Second, the Trump Administration has substantially though provisionally restored strategic and moral sanity to American foreign policy in the Middle East by reversing his predecessor’s feckless policies towards Iran and Israel. Instead of conciliating the virulently Islamist Iranian regime, the Administration has rightly identified Iran’s nuclear and regional aspirations as the paramount threat to American interests in the region and those of our allies. The Administration abrogated President Obama’s fatally flawed nuclear deal with Iran that facilitated the Iranians’ crossing the nuclear threshold while subsidizing the rogue regime economically by lifting sanctions. The President has re-imposed and intensified sanctions on Iran that bite while encouraging the formation of a regional coalition including Israel and Saudi Arabia stoutly to resist Iranian ambitions. Meanwhile, the Administration has refused—prudently until now—to rise to mounting Iranian provocations aimed at dragging the United States into a premature confrontation.

The President’s decision to move the American Embassy to Jerusalem is a not so ironic example of principle complementing his strategic calculations more than his critics recognize.In contrast to his predecessor, President Trump recognizes that a strong, powerful, decent democratic Israel is a strategic asset, not a moral liability. Assuming the President stands firm rather than folds on Iran, his fulfillment of his embassy pledge may go down as the positive inflection point of the Administration’s national security strategy—just the opposite of President Obama’s Syrian cave- in that lowered the barriers to predators everywhere.

Third, the Administration has inflicted a major defeat on ISIS, which has lost its large safe haven and the preponderance its capabilities.
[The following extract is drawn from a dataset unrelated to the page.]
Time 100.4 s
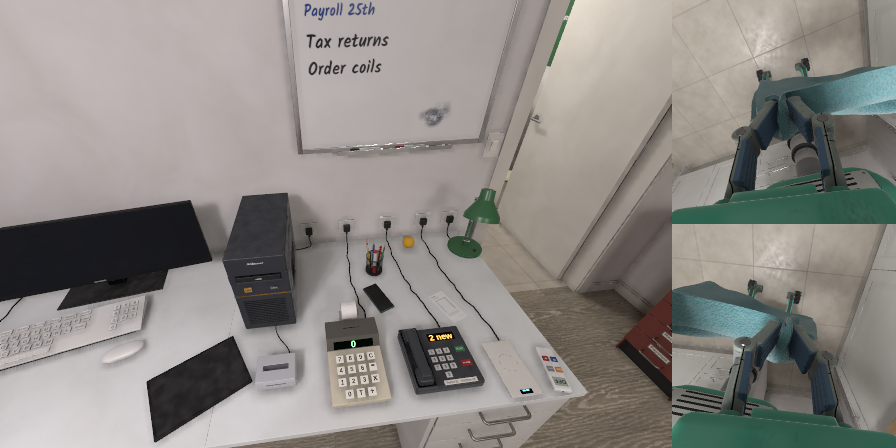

Even with President Trump’s strong start sensibly recalibrating American ends and means in the Middle East, perils and uncertainties remain. Iran’s brazen attacks on the Saudi oil fields calls into question the President’s calculation that his strategy of maximum pressure, bolstering American military presence in Saudi Arabia, and sanctions will suffice to deal with this increasingly desperate and bellicose regime. The resignation of John Bolton—the Administration’s most hawkish voice on Iran—does not bolster the credibility of American rhetorical resolve that Iran may deem a bluff. Nor do we know whether the Administration’s determination to withdraw from Syria will create a power vacuum allowing some form of ISIS to reemerge. The reckoning has also come on what to do about Turkey. An increasingly Islamist, authoritarian, anti-American Turkey no longer belongs in NATO or serves as a reliable partner in the Middle East. As a Former Deputy Secretary of Defense for President George W. Bush warns, Turkey’s taking delivery of Russian S-400 missile air defense systems on July 12, 2019 is “the latest of a long series of events through which Turkey has proven itself to be an adversary rather than an ally.”3

The upshot: On one hand, the Middle East will remain important but increasingly secondary to America’s larger strategic interests in Europe and the Indo-Pacific. The Trump Administration’s pursuit of more limited ends in the region well accords with the dictate’s strategic prudence. On the other hand, the mounting defiance of a revolutionary Iran reminds that the United States cannot disengage entirely from a region still vital to our vital allies.

 
2 Abe Greenwald, “The State of the Union is Pro-Jewish,” Commentary (February 6, 2019). 
3 Jed Babbin, “Throw Turkey out of NATO," Washington Times (July 17, 2019).